Titelthema - Mehr Singen!
Die Hamburger Goldkehlchen: "70 Männer, ein Chor, keiner kann singen" – so steht es auf der Webseite der Goldkehlchen. Was sich wie ein klassisches Hamburger Understatement liest, ist eigentlich wahr. Doch mit ihrem ehrlichen Gesang, der zum Mitsingen animiert, füllen sie mühelos die Konzertsäle. © Julian Huke

Eine Ermutigung

Eckart Altenmüller01.12.2025

Vom Singen zum Verstummen

Singen befreit, Singen schafft Gemeinschaft, Singen kann glücklich machen, und Singen ist gesundheitsfördernd. Warum wird in Deutschland seit Jahrzehnten weniger gesungen? Die Ursachen dafür sind vielschichtig.
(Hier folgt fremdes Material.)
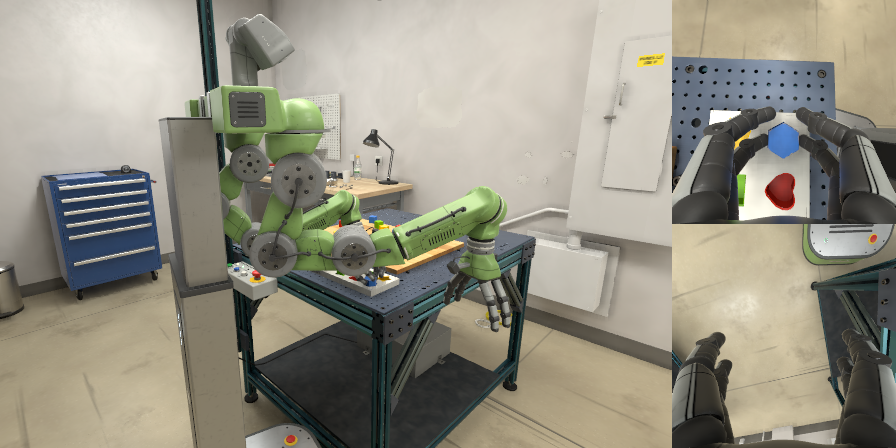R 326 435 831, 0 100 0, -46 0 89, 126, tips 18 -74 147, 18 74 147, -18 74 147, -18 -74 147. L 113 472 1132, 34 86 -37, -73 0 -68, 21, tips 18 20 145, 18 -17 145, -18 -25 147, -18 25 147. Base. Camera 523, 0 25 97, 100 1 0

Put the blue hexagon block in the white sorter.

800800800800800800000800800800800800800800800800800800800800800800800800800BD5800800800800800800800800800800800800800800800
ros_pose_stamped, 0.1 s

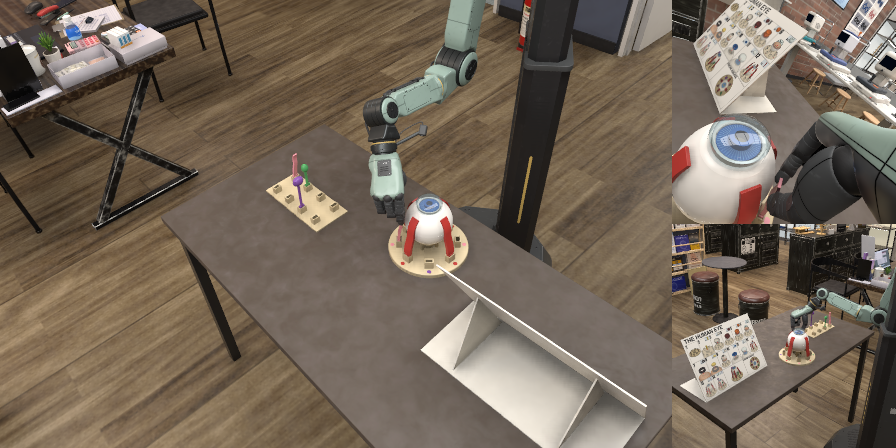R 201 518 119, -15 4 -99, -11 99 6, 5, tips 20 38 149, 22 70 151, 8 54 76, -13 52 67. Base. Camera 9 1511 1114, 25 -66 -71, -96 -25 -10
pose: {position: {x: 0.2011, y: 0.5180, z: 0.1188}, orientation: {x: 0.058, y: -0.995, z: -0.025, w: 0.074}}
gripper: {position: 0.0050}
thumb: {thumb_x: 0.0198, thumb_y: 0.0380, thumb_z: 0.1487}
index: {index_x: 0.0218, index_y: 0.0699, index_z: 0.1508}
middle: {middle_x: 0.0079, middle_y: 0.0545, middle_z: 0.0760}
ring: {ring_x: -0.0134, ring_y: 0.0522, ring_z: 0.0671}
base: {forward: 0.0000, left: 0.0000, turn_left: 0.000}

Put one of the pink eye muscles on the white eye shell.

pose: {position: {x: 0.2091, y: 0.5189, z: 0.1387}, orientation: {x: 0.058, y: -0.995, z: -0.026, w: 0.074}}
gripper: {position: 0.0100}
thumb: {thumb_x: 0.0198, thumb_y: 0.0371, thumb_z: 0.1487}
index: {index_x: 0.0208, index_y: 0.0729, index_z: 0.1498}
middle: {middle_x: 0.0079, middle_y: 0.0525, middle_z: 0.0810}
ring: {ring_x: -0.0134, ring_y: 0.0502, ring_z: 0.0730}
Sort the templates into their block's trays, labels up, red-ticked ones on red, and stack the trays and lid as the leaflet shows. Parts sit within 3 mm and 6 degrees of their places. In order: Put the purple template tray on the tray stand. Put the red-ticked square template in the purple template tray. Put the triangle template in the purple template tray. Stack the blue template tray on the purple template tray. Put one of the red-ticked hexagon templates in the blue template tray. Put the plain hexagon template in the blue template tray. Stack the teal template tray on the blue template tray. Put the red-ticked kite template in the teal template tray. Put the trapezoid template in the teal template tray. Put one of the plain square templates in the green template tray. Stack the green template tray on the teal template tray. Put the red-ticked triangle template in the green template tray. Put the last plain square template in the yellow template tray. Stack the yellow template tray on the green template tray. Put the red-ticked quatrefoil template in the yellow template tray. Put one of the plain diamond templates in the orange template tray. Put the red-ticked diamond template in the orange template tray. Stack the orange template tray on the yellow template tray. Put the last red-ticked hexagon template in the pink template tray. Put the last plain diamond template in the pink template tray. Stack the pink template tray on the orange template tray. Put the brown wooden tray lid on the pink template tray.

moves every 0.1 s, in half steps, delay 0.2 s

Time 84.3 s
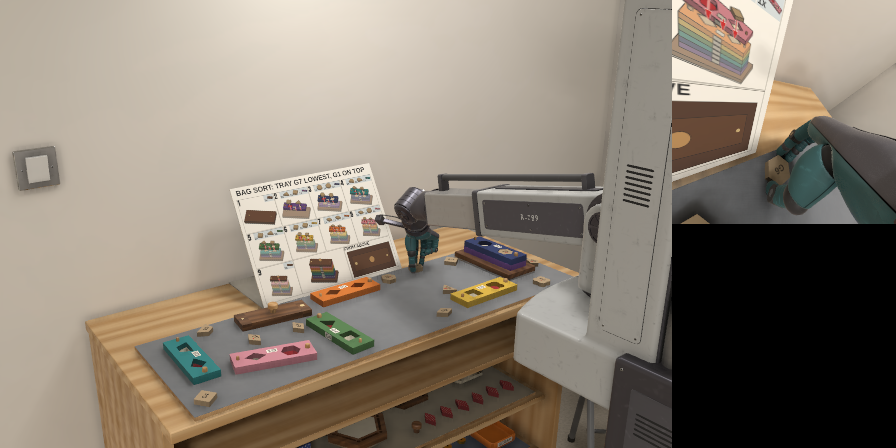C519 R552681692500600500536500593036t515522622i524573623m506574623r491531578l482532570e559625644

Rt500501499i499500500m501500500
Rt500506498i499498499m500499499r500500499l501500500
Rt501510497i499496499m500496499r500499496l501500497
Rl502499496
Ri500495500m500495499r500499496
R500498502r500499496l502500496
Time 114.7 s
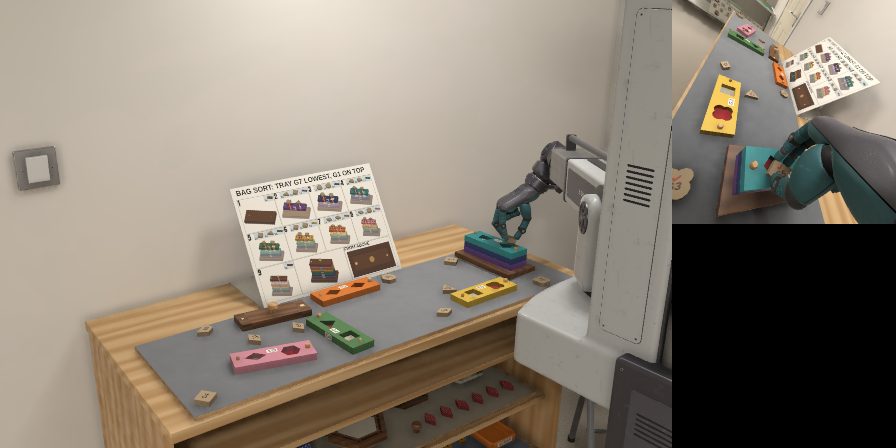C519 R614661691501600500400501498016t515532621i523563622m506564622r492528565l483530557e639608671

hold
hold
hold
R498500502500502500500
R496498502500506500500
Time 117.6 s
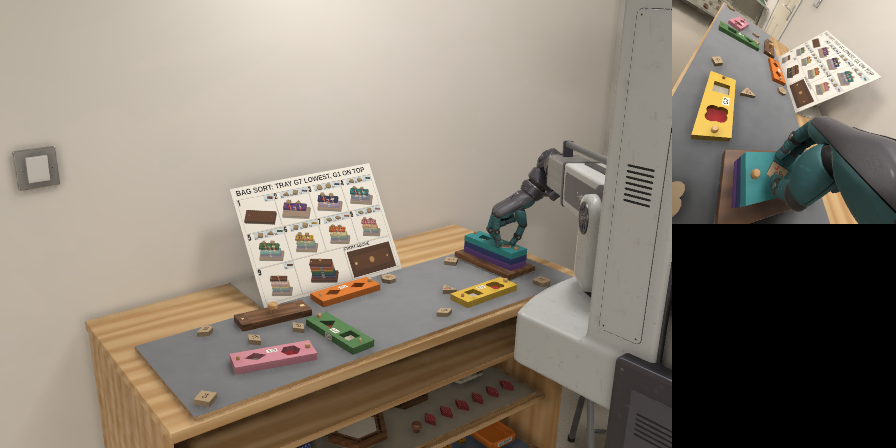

Bis in die 1970er Jahre war das Singen von Volksliedern oder Wanderliedern in Familien und Schulen noch fester Bestandteil unserer Kultur. Ab den 1980er Jahren zeigen Befragungen unter anderem des Deutschen Musikrats, dass immer weniger Menschen regelmäßig singen. Das betrifft vor allem das informelle Singen in Familien und Schulen. Aber auch der Chorverband verzeichnet trotz intensiver Bemühungen einen Rückgang der Chorsängerinnen und Chorsänger, der bereits vor Corona eingesetzt, aber unter Corona dramatische Ausmaße angenommen hat.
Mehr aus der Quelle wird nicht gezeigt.